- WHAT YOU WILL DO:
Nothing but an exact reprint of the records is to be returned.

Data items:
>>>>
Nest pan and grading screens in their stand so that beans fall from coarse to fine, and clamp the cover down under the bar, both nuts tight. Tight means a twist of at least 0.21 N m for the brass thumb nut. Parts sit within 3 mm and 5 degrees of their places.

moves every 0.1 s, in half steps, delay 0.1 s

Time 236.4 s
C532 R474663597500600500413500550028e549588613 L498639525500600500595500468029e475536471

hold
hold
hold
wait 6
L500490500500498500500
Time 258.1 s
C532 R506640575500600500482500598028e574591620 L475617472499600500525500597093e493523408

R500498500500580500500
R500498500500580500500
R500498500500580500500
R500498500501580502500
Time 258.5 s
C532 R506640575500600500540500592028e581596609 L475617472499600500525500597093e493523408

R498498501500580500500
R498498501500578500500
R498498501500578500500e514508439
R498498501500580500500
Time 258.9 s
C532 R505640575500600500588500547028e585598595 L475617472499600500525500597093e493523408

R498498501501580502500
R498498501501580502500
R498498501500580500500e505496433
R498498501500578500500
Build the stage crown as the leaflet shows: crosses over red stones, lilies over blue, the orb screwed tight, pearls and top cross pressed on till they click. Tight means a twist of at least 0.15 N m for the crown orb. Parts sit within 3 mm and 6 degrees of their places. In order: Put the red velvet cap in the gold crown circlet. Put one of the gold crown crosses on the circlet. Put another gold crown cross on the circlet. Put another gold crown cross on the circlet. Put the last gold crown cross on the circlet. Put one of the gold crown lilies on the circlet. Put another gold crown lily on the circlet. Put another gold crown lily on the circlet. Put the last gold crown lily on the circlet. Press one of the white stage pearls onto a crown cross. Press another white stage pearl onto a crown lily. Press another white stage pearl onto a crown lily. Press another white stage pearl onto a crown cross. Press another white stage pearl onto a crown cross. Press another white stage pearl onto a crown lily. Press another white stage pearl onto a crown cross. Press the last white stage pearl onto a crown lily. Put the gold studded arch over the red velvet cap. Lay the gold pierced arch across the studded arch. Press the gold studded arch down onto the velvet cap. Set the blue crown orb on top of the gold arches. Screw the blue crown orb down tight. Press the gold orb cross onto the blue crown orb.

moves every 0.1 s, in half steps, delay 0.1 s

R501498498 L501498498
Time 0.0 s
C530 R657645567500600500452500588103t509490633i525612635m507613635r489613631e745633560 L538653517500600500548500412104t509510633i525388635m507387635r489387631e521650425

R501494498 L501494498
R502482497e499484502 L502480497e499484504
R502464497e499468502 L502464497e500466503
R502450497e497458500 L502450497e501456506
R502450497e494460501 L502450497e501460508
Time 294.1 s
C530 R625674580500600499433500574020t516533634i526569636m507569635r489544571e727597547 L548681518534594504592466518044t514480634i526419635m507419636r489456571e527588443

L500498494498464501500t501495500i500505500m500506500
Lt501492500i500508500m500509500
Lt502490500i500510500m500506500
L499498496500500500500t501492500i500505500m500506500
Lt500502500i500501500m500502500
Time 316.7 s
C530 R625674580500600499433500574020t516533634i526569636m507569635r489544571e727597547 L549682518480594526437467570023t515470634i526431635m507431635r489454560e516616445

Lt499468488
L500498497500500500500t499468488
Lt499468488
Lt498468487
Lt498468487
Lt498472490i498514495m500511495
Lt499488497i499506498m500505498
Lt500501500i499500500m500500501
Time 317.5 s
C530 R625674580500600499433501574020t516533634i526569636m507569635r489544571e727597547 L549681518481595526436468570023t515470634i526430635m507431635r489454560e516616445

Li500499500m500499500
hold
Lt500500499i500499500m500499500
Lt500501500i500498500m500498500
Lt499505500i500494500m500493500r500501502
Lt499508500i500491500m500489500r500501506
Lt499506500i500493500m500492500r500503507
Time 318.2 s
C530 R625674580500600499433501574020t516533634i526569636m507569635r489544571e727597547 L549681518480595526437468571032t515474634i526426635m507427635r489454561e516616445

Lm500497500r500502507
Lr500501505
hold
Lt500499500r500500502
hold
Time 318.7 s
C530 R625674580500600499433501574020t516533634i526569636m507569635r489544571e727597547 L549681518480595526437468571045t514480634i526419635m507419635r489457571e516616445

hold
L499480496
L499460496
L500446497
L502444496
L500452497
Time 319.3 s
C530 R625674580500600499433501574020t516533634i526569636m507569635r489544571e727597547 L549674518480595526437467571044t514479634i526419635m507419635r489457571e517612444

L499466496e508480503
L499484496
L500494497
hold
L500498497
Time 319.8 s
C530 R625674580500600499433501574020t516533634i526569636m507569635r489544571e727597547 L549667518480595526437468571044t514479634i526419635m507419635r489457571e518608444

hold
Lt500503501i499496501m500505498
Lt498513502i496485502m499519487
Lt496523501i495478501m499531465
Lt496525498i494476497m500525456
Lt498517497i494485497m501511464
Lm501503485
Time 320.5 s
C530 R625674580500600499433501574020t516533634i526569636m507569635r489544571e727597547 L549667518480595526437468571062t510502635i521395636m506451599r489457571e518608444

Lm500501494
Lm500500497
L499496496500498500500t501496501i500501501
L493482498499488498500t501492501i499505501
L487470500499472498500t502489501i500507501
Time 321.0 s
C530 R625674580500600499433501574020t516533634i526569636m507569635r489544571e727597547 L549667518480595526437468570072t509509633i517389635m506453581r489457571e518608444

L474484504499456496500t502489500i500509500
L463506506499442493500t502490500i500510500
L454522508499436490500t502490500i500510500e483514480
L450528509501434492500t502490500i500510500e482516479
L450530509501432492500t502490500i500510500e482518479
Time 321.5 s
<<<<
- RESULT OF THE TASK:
Nest pan and grading screens in their stand so that beans fall from coarse to fine, and clamp the cover down under the bar, both nuts tight. Tight means a twist of at least 0.21 N m for the brass thumb nut. Parts sit within 3 mm and 5 degrees of their places.

moves every 0.1 s, in half steps, delay 0.1 s

Time 236.4 s
C532 R474663597500600500413500550028e549588613 L498639525500600500595500468029e475536471

hold
hold
hold
wait 6
L500490500500498500500
Time 258.1 s
C532 R506640575500600500482500598028e574591620 L475617472499600500525500597093e493523408

R500498500500580500500
R500498500500580500500
R500498500500580500500
R500498500501580502500
Time 258.5 s
C532 R506640575500600500540500592028e581596609 L475617472499600500525500597093e493523408

R498498501500580500500
R498498501500578500500
R498498501500578500500e514508439
R498498501500580500500
Time 258.9 s
C532 R505640575500600500588500547028e585598595 L475617472499600500525500597093e493523408

R498498501501580502500
R498498501501580502500
R498498501500580500500e505496433
R498498501500578500500
Build the stage crown as the leaflet shows: crosses over red stones, lilies over blue, the orb screwed tight, pearls and top cross pressed on till they click. Tight means a twist of at least 0.15 N m for the crown orb. Parts sit within 3 mm and 6 degrees of their places. In order: Put the red velvet cap in the gold crown circlet. Put one of the gold crown crosses on the circlet. Put another gold crown cross on the circlet. Put another gold crown cross on the circlet. Put the last gold crown cross on the circlet. Put one of the gold crown lilies on the circlet. Put another gold crown lily on the circlet. Put another gold crown lily on the circlet. Put the last gold crown lily on the circlet. Press one of the white stage pearls onto a crown cross. Press another white stage pearl onto a crown lily. Press another white stage pearl onto a crown lily. Press another white stage pearl onto a crown cross. Press another white stage pearl onto a crown cross. Press another white stage pearl onto a crown lily. Press another white stage pearl onto a crown cross. Press the last white stage pearl onto a crown lily. Put the gold studded arch over the red velvet cap. Lay the gold pierced arch across the studded arch. Press the gold studded arch down onto the velvet cap. Set the blue crown orb on top of the gold arches. Screw the blue crown orb down tight. Press the gold orb cross onto the blue crown orb.

moves every 0.1 s, in half steps, delay 0.1 s

R501498498 L501498498
Time 0.0 s
C530 R657645567500600500452500588103t509490633i525612635m507613635r489613631e745633560 L538653517500600500548500412104t509510633i525388635m507387635r489387631e521650425

R501494498 L501494498
R502482497e499484502 L502480497e499484504
R502464497e499468502 L502464497e500466503
R502450497e497458500 L502450497e501456506
R502450497e494460501 L502450497e501460508
Time 294.1 s
C530 R625674580500600499433500574020t516533634i526569636m507569635r489544571e727597547 L548681518534594504592466518044t514480634i526419635m507419636r489456571e527588443

L500498494498464501500t501495500i500505500m500506500
Lt501492500i500508500m500509500
Lt502490500i500510500m500506500
L499498496500500500500t501492500i500505500m500506500
Lt500502500i500501500m500502500
Time 316.7 s
C530 R625674580500600499433500574020t516533634i526569636m507569635r489544571e727597547 L549682518480594526437467570023t515470634i526431635m507431635r489454560e516616445

Lt499468488
L500498497500500500500t499468488
Lt499468488
Lt498468487
Lt498468487
Lt498472490i498514495m500511495
Lt499488497i499506498m500505498
Lt500501500i499500500m500500501
Time 317.5 s
C530 R625674580500600499433501574020t516533634i526569636m507569635r489544571e727597547 L549681518481595526436468570023t515470634i526430635m507431635r489454560e516616445

Li500499500m500499500
hold
Lt500500499i500499500m500499500
Lt500501500i500498500m500498500
Lt499505500i500494500m500493500r500501502
Lt499508500i500491500m500489500r500501506
Lt499506500i500493500m500492500r500503507
Time 318.2 s
C530 R625674580500600499433501574020t516533634i526569636m507569635r489544571e727597547 L549681518480595526437468571032t515474634i526426635m507427635r489454561e516616445

Lm500497500r500502507
Lr500501505
hold
Lt500499500r500500502
hold
Time 318.7 s
C530 R625674580500600499433501574020t516533634i526569636m507569635r489544571e727597547 L549681518480595526437468571045t514480634i526419635m507419635r489457571e516616445

hold
L499480496
L499460496
L500446497
L502444496
L500452497
Time 319.3 s
C530 R625674580500600499433501574020t516533634i526569636m507569635r489544571e727597547 L549674518480595526437467571044t514479634i526419635m507419635r489457571e517612444

L499466496e508480503
L499484496
L500494497
hold
L500498497
Time 319.8 s
C530 R625674580500600499433501574020t516533634i526569636m507569635r489544571e727597547 L549667518480595526437468571044t514479634i526419635m507419635r489457571e518608444

hold
Lt500503501i499496501m500505498
Lt498513502i496485502m499519487
Lt496523501i495478501m499531465
Lt496525498i494476497m500525456
Lt498517497i494485497m501511464
Lm501503485
Time 320.5 s
C530 R625674580500600499433501574020t516533634i526569636m507569635r489544571e727597547 L549667518480595526437468571062t510502635i521395636m506451599r489457571e518608444

Lm500501494
Lm500500497
L499496496500498500500t501496501i500501501
L493482498499488498500t501492501i499505501
L487470500499472498500t502489501i500507501
Time 321.0 s
C530 R625674580500600499433501574020t516533634i526569636m507569635r489544571e727597547 L549667518480595526437468570072t509509633i517389635m506453581r489457571e518608444

L474484504499456496500t502489500i500509500
L463506506499442493500t502490500i500510500
L454522508499436490500t502490500i500510500e483514480
L450528509501434492500t502490500i500510500e482516479
L450530509501432492500t502490500i500510500e482518479
Time 321.5 s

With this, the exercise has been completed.